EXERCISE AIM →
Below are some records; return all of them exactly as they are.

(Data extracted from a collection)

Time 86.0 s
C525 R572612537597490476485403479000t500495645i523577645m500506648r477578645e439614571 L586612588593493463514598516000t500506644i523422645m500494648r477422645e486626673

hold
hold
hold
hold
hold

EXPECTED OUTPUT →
Time 86.0 s
C525 R572612537597490476485403479000t500495645i523577645m500506648r477578645e439614571 L586612588593493463514598516000t500506644i523422645m500494648r477422645e486626673

hold
hold
hold
hold
hold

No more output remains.